Joachim Cooder, classe 1978, californiano di Santa Monica, è un batterista e percussionista di notevole talento ed è figlio d’arte. Suo padre infatti è Ry Cooder, grande chitarrista, arrangiatore e musicologo, titolare di una serie di album di qualità soprattutto negli anni ‘70 (ma anche i più recenti non sono affatto male) oltre che autore di musica da film e scopritore di talenti. Cresciuto con davanti il modello di Jim Keltner, uno dei più importanti batteristi americani spesso collaboratore di Ry, Joachim Cooder ha iniziato la sua carriera suonando nei progetti del padre (ad esempio faceva parte dell’entourage del mitico “Buena Vista Social Club”, l’album del 1997 prodotto da Ry Cooder che fece scoprire al mondo una serie di straordinari artisti cubani) e si è evoluto nel tempo diventando un musicista a 360 gradi.
A dimostrarlo è il suo nuovo album, il terzo come solista, arrivato nei negozi qualche settimana fa. Rispetto ai due lavori precedenti, “Love On a Real Train” del 2012 e “Fuchsia Machu Picchu” del 2018, composti soprattutto da brani strumentali e passati quasi completamente inosservati, questo “Over The Road I’m Bound” è un disco di canzoni vere e proprie in cui Joachim Cooder si dimostra ottimo tessitore di suoni e melodie, ma anche un buon cantante, dotato di una voce decisamente intrigante. “Over The Road I’m Bound” è un disco a tema, dedicato alla musica di Uncle Dave Macon, uno dei padri del country, di cui Joachim reinterpreta dodici brani trasformandoli secondo la sua visione artistica con l’aiuto dello stesso Ry Cooder, ma anche di altri grandi musicisti, su tutti la fantastica violinista Rayna Gellert.

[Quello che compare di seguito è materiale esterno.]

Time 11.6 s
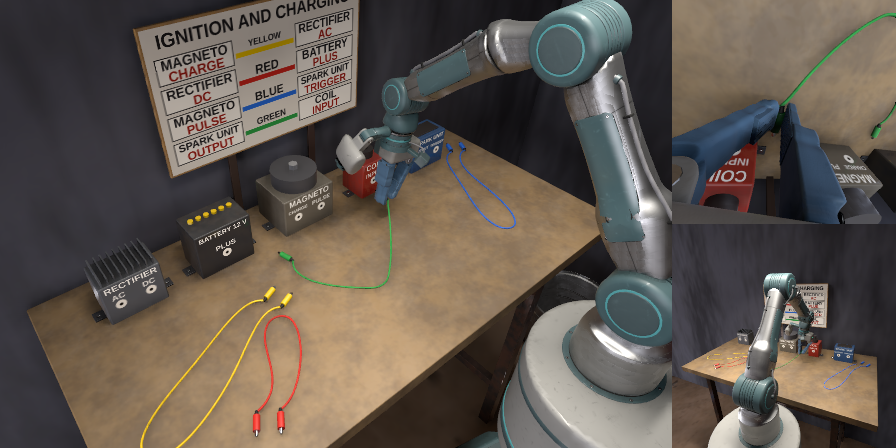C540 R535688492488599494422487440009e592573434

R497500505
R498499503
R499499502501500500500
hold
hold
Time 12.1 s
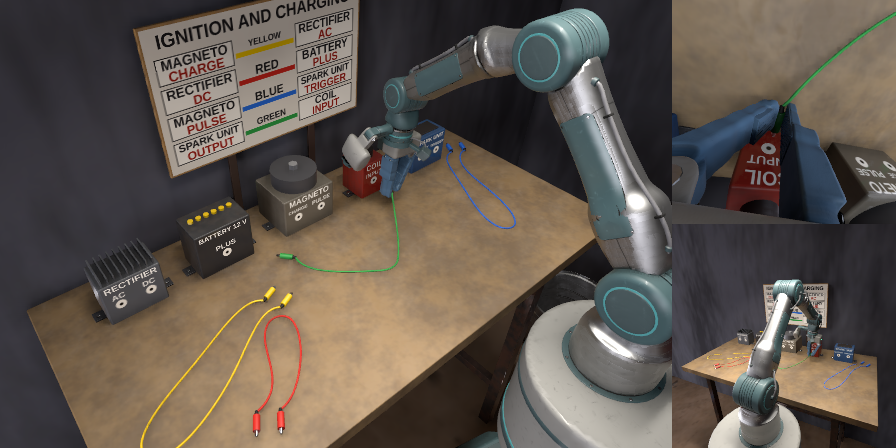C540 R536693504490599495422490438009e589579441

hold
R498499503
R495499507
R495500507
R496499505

Il sound generale del disco è piuttosto omogeneo, con le percussioni raffinate elaborate da Joachim e un atmosfera contemporary folk che fa capire quanto siano legate la musica popolare irlandese e il country americano. Tra i titoli nella track list segnaliamo la deliziosa “Come Along Buddy” con un coro delicato a impreziosire la melodia, “Tell Her To Come Back Home”, altra splendida ballata con un ritornello da brividi, e la conclusiva e quasi gospel “When The Trains Come Along”. Assolutamente da scoprire.